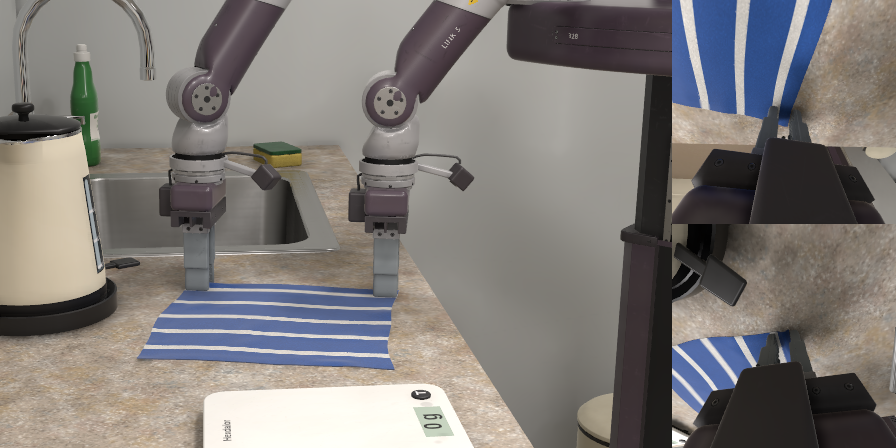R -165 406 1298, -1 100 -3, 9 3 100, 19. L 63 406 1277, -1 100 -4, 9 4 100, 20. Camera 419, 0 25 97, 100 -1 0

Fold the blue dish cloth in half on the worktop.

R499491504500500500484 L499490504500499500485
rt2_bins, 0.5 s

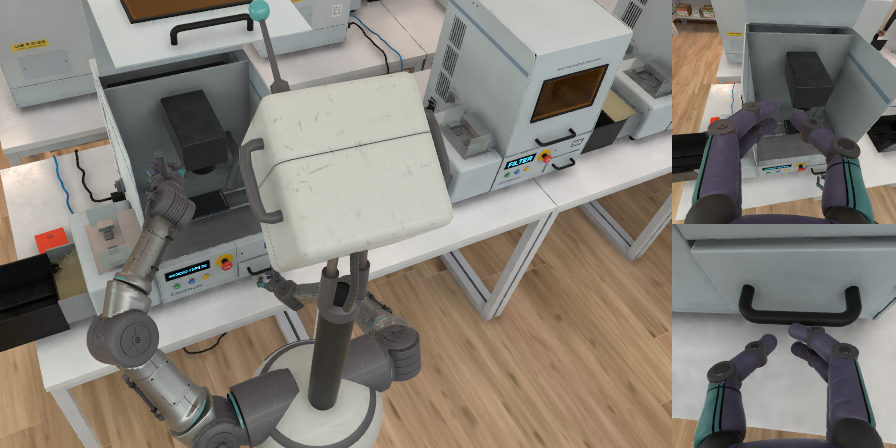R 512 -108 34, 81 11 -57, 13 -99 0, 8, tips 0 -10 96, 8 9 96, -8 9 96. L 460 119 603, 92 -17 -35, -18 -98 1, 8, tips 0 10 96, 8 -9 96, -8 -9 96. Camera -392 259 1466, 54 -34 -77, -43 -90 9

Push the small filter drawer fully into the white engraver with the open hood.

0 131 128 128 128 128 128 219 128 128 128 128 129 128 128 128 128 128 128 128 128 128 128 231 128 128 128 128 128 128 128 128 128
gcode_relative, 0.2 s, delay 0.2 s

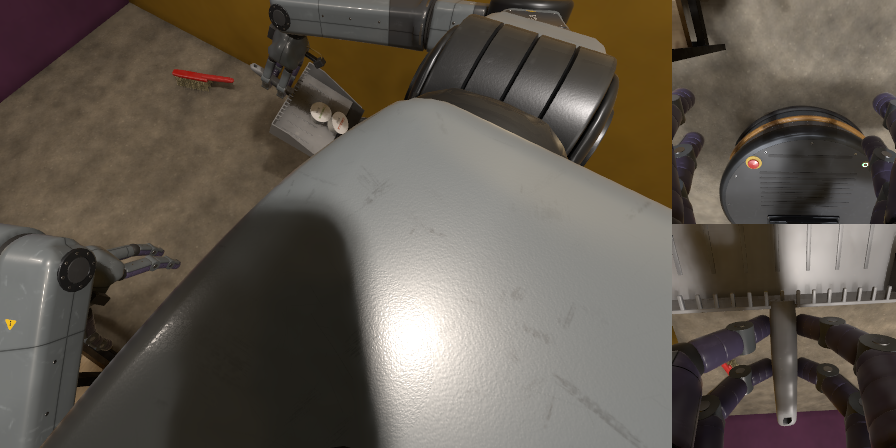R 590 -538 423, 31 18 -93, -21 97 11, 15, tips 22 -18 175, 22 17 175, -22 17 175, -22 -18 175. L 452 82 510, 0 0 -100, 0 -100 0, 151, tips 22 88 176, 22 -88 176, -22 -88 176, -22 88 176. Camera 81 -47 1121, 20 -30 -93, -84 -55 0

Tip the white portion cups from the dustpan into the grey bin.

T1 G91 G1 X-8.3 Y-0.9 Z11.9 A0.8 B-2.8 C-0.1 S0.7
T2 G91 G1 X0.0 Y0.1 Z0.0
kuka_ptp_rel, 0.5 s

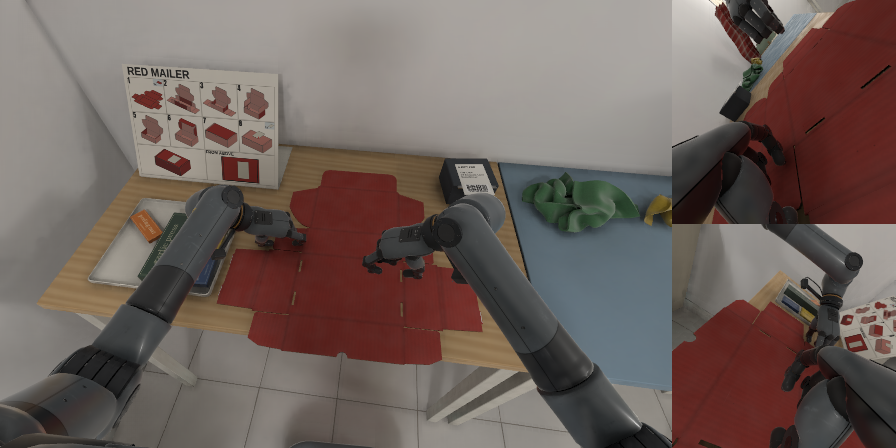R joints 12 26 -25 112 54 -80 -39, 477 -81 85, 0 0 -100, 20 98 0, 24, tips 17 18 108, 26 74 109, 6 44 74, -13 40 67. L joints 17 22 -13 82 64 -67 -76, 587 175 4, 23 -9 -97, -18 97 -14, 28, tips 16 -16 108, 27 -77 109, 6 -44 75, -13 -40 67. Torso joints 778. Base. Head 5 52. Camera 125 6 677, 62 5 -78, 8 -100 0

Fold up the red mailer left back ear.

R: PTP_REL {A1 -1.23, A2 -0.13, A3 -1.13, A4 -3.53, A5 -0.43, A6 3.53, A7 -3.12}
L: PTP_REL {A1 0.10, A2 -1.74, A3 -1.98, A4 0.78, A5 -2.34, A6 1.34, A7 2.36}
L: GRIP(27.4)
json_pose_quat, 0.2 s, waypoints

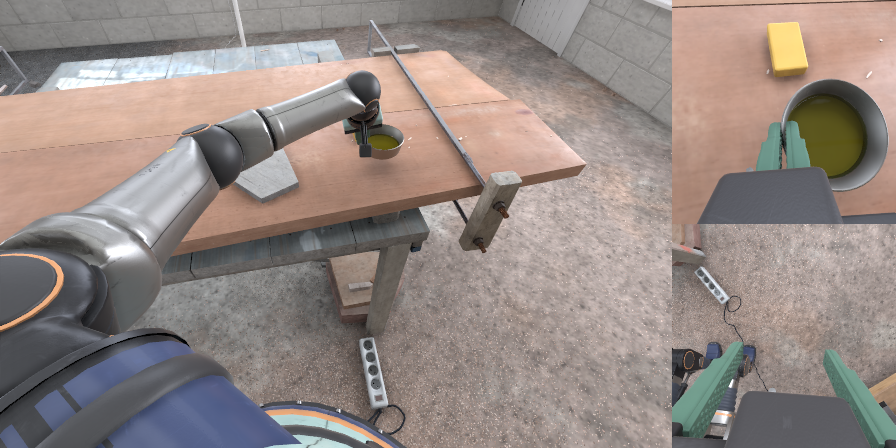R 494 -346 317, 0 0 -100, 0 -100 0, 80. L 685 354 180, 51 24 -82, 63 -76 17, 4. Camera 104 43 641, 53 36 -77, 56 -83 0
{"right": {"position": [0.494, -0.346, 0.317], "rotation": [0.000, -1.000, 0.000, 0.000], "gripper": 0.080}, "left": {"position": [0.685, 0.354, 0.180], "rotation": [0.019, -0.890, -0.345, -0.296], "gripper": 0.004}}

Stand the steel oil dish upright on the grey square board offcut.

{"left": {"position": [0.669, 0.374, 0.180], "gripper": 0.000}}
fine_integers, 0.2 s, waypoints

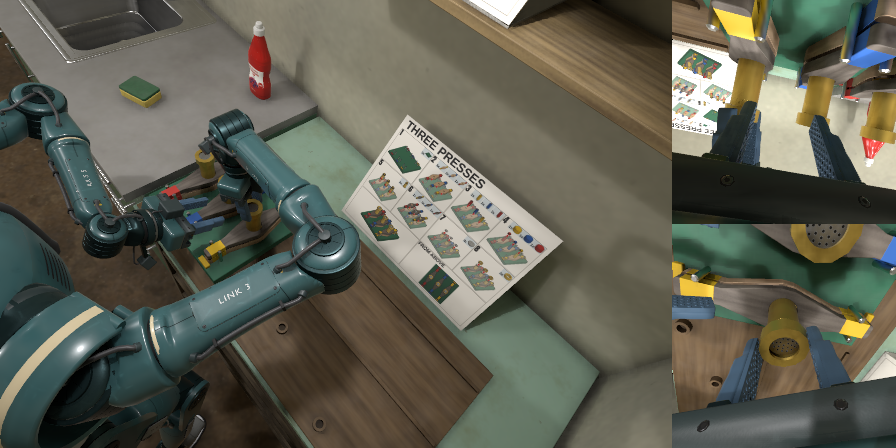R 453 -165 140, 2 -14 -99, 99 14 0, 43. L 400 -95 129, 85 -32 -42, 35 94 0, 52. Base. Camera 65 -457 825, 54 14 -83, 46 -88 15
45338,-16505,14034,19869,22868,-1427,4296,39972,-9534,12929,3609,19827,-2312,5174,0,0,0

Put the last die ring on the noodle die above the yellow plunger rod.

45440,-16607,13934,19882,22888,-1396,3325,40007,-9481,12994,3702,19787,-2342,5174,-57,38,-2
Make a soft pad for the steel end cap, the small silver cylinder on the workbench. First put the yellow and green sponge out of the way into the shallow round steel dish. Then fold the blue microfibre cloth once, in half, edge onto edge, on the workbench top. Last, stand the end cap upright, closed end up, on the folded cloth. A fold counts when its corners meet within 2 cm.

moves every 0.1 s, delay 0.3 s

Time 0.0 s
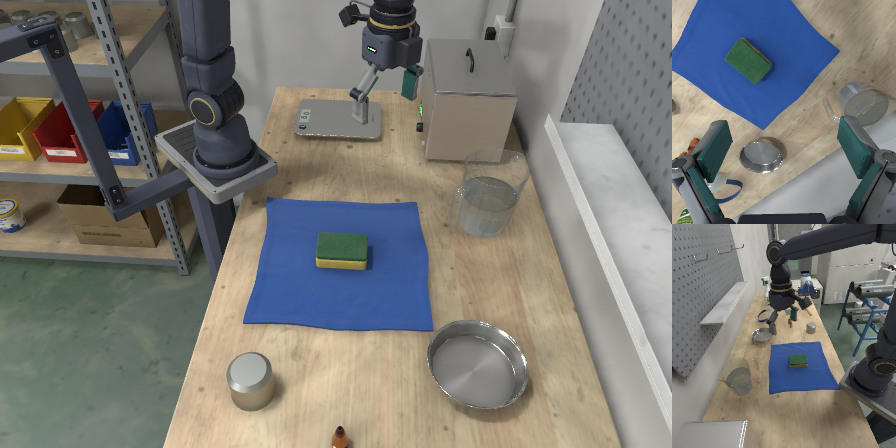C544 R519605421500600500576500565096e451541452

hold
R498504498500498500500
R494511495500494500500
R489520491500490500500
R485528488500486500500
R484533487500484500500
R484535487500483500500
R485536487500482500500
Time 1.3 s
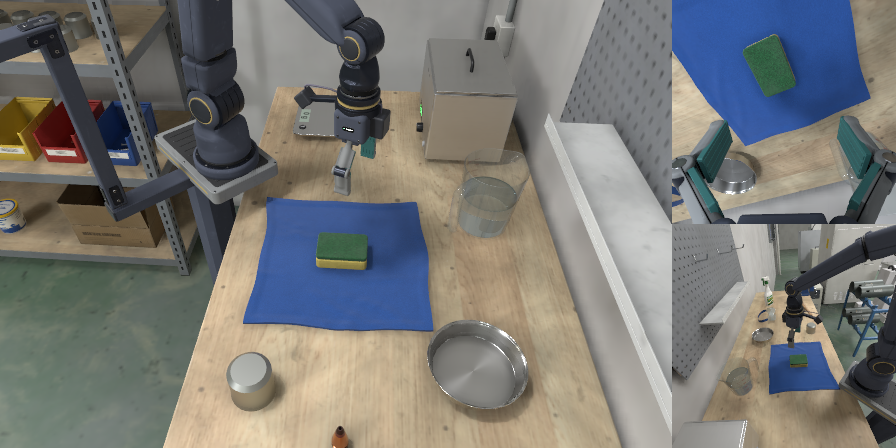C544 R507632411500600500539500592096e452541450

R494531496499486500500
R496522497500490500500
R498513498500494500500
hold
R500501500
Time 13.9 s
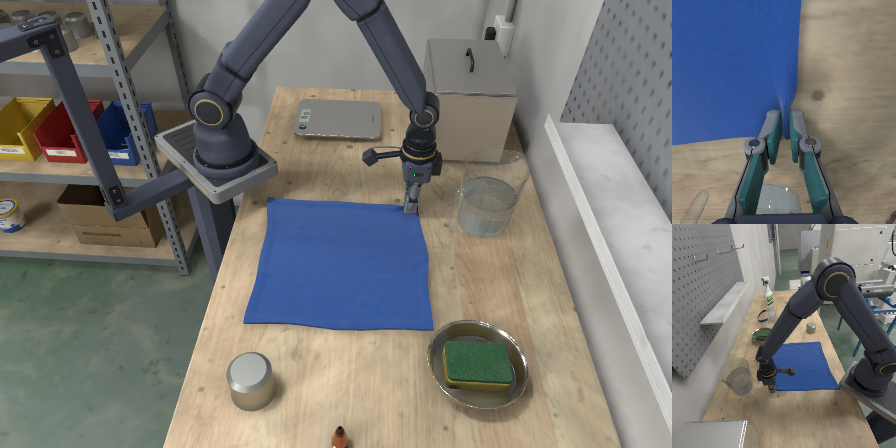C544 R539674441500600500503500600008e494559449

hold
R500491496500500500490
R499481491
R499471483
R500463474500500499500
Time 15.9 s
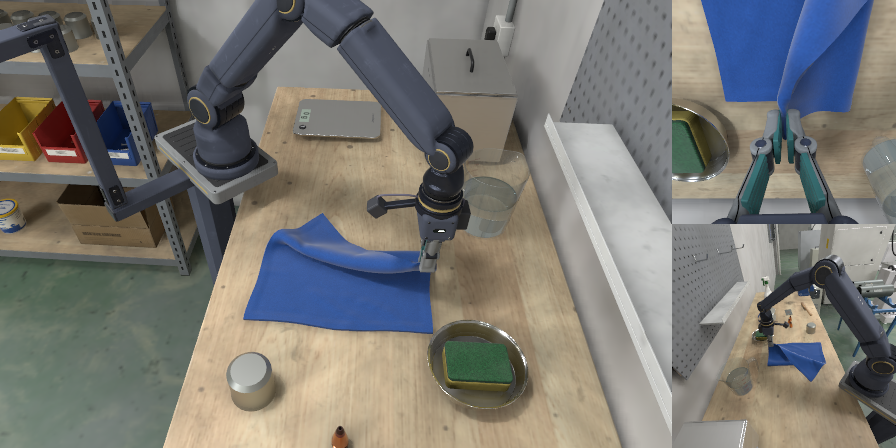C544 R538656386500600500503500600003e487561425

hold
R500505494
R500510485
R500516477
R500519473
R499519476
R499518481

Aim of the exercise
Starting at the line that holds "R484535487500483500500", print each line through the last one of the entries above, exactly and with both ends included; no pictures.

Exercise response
R484535487500483500500
R485536487500482500500
Time 1.3 s
C544 R507632411500600500539500592096e452541450

R494531496499486500500
R496522497500490500500
R498513498500494500500
hold
R500501500
Time 13.9 s
C544 R539674441500600500503500600008e494559449

hold
R500491496500500500490
R499481491
R499471483
R500463474500500499500
Time 15.9 s
C544 R538656386500600500503500600003e487561425

hold
R500505494
R500510485
R500516477
R500519473
R499519476
R499518481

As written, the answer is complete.